Yasonna mengatakan, saat ini pemerintah sepakat menerbitkan Peraturan Pemerintah (PP) buat menjelaskan soal tata cara PK. Dia menyatakan, sebelum beleid itu diterbitkan, maka payung hukum pelaksanaan PK saat ini masih mengacu kepada Undang-Undang Kekuasaan Kehakiman dan Mahkamah Agung. Dia memastikan hal itu juga akan masuk dalam revisi KUHAP.   "Iya betul.
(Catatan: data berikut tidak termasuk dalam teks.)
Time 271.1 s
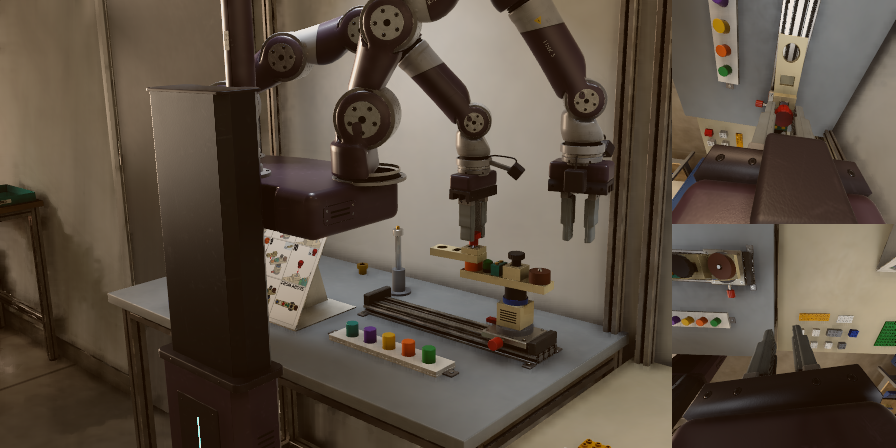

Jadi nanti kan sudah masuk prolegnas, tapi bukan prioritas 2015. Tapi masih boleh menunggu, tentu kita harus membuat PP dulu supaya tidak ada kesimpangsiuran," kata Yasonna dalam jumpa pers di Gedung Kemenkum HAM, Jakarta, Jumat (9/1).
Yasonna berharap, dengan adanya PP, maka bisa mengakhiri polemik soal PK itu. Dia juga berharap, supaya MA tidak gegabah bertindak sendirian dengan ngotot mempertahankan Surat Edaran dan Peraturan MA soal PK bila PP itu sudah disahkan. "Kita sudah selesaikan dengan pembahasan secara mendalam hari ini. Yang dilihat dari berbagai aspek," ujar Yasonna.
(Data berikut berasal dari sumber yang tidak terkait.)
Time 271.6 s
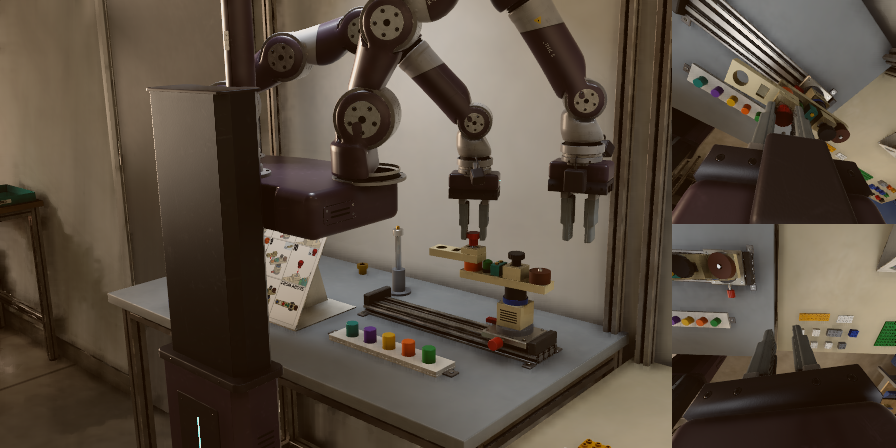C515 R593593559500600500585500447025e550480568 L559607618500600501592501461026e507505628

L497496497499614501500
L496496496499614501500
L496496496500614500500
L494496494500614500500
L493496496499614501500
Sebelumnya, pemerintah juga sepakat untuk membuat PP soal payung hukum upaya pengetatan PK yang harus dibatasi. Karena sebelumnya, putusan MK mempersilakan terpidana mengajukan PK berkali-kali tanpa ada batasan. Putusan ini dinilai membuat tidak adanya kepastian hukum.
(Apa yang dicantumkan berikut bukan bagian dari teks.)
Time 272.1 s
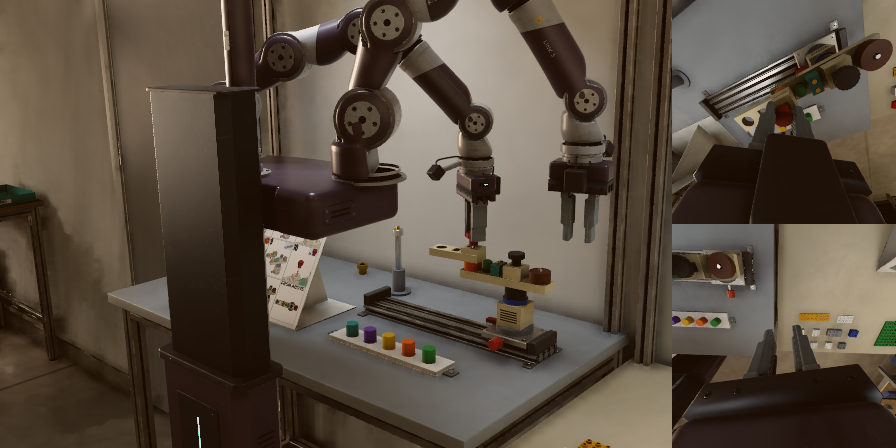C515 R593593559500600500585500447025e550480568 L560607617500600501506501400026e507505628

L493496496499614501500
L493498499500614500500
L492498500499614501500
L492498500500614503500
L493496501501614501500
Menkum HAM Minta MA Cabut Surat Edaran PK Satu Kali



Gedung Mahkamah Agung RI
Merdeka.com -Menteri Hukum dan Hak Asasi Manusia (Menkum HAM) Yasonna Laoly menyatakan Surat Edaran Mahkamah Agung (SEMA) Nomor 7 Tahun 2014 tentang Pembatasan PK hanya bisa diajukan satu kali tidak bisa dijadikan dasar hukum untuk menangani perkara. Hal ini karena SEMA (Surat Edaran Mahkamah Agung) hanya imbauan yang berlaku bagi internal MA.Yasonna pun menyarankan agar MA mengganti SEMA dengan Peraturan MA (Perma) lantaran bisa berlaku di semua lembaga penegak hukum. Tetapi, menurut dia, MA menyatakan tidak bisa menerbitkan Perma lantaran kewenangannya untuk membatasi PK hanya satu kali sudah diwadahi oleh Undang-undang (UU) MA dan Kekuasaan Kehakiman. "Soal Perma, MA mengatakan lebih bagus janganlah, karena kami (MA) sudah punya peraturan sendiri. Dalam perundang-undangan Kekuasaan Kehakiman, PK itu kan satu kali. Di UU MA juga satu kali," ujar Yasonna di Kemenkum HAM, Jakarta, Jumat (9/1). Padahal, terang Yasonna, terdapat kewajiban bagi MA untuk mematuhi putusan Mahkamah Konstitusi (MK) terkait PK yang bisa diajukan berkali-kali. Untuk itu, dia mengatakan pemerintah akan membuat PP agar pengajuan PK harus memenuhi syarat secara ketat. Pada kesempatan yang sama, Mantan Ketua MK Jimly Asshiddiqie membenarkan SEMA tidak memiliki dasar hukum yang kuat. Sehingga, menurut dia, perlu ada aturan yang bisa dipakai oleh semua lembaga penegak hukum. "SEMA memang bukan peraturan. Hanya petunjuk bagi hakim. Wajar hakim harus memperhatikan itu. Semua penegak hukum harus tunduk pada PP," terang dia. Lebih lanjut, Jimly menerangkan penerbitan SEMA merupakan bentuk pelanggaran MA atas perintah UU dan bukan penentangan terhadap putusan MK. Sehingga, MA sudah seharusnya menjalankan UU meski sudah dibatalkan oleh MK.